Simply cut an aloe vera leaf and apply the jelly substance on the skin affected by the sunburn.
If you can’t find natural aloe vera leaves, you can purchase aloe vera gel from a pharmacy or supermarket.

It’s important to stay hydrated after getting a sunburn. Drink a lot of water when spending time in the sun and have a few more cups if you get sunburn. Coconut water or water with electrolytes can help replace water and electrolytes you sweat out.

Another home remedy is plain, full-fat yogurt. This can soothe the inflammation and relieve pain. Simply apply it to the skin and leave it on for 15 minutes. Gently remove it with a soft cloth or towel.

Keep your skin moisturized with moisturizers. Apply some on the skin several times a day. This will hydrate the skin and prevent it from peeling as the sunburn heals.

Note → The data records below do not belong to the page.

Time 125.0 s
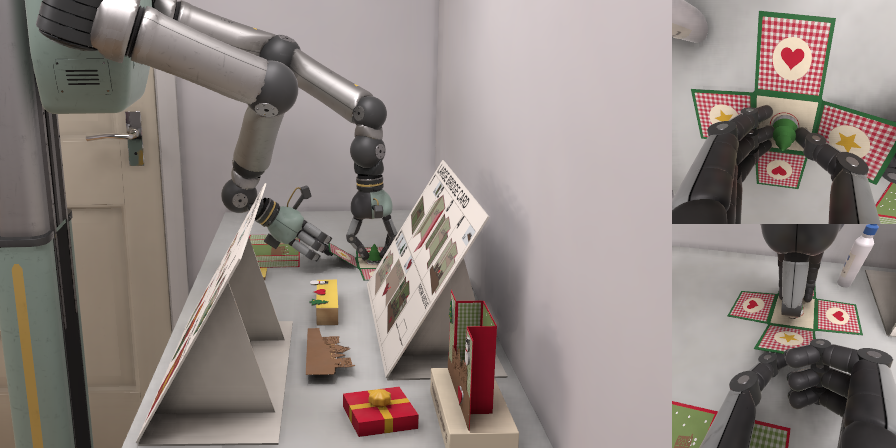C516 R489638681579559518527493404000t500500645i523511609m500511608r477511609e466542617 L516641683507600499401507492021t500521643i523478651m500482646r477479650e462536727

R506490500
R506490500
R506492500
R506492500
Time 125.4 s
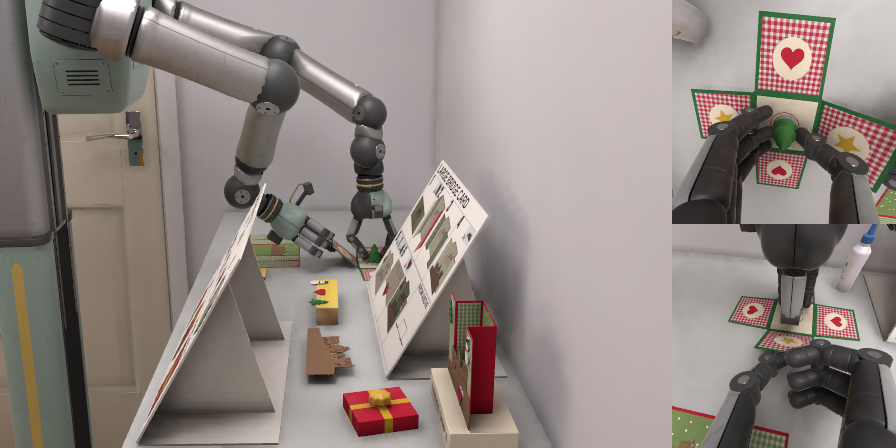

If you are still in pain after trying these remedies, take some Ibuprofen. This will help manage the pain and inflammation.

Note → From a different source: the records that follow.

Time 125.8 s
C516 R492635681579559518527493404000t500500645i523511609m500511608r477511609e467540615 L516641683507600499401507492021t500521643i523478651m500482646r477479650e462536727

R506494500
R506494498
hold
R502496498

The tips listed above can help manage minor sunburn symptoms. Severe, extensive sunburns need medical attention.

sunburn - woman in blue hat at the beach putting sunscreen on shoulder

Short Term Sun Exposure

It’s important to be outside in the sun while protecting ourselves from sunburn. Unless a doctor told you to avoid sunlight due to other conditions, short sunlight exposure is healthy.

It’s essential to expose our skin to the sun so our bodies can produce Vitamin D. There are plenty of benefits linked to sunlight exposure. These include:

  • Stronger bones
  • Improved mood
  • Healthy blood pressure
  • Healthy blood sugar levels
  • Less inflammation
  • Improved immune system

Sun rays also have antimicrobial effects, promoting wound repair and reducing pain.

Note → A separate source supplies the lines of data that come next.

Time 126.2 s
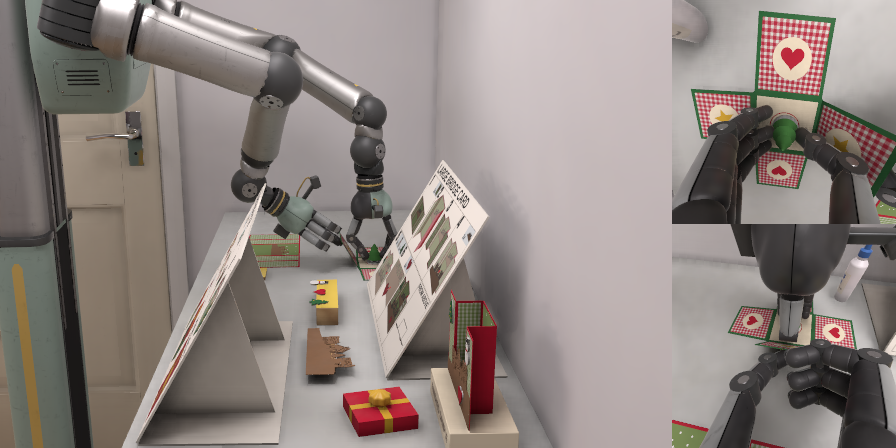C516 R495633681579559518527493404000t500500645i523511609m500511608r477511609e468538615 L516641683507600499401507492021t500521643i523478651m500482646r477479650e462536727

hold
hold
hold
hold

Spending time in the sun can help you sleep better. This is because it regulates your circadian rhythm. Some people use special light therapy to manage seasonal affective disorder (SAD). This is a type of depression that develops due to insufficient exposure to sunlight. People typically experience this in the winter.

So, how much time should you spend in the sun? If you plan to spend more than 15 minutes exposed to the sun, apply sunscreen. It’s wise to apply sunscreen to the face at all times and wear sunglasses. This will prevent premature aging of the skin.

Avoid peak hours when the sun is very strong. We recommend sunlight exposure in the morning or late afternoon to avoid sunburn.

If you don’t live in an area where you can enjoy some time in the sun, consider taking Vitamin D supplements. Since sun exposure is the primary source of the nutrient, supplements are beneficial.

A recent study found that just 10 to 20 minutes in the sun during the spring and summer are enough to produce Vitamin D. However, in the winter you would need almost two hours to produce the same amount of Vitamin D.


Sun exposure is important for our health and happiness. It’s important to protect ourselves from the UV rays that can cause sunburn though.

Wear sunscreen and avoid peak hours. If you experience a sunburn, stay hydrated and apply aloe vera. Remember, prevention is the best way to take care of your skin.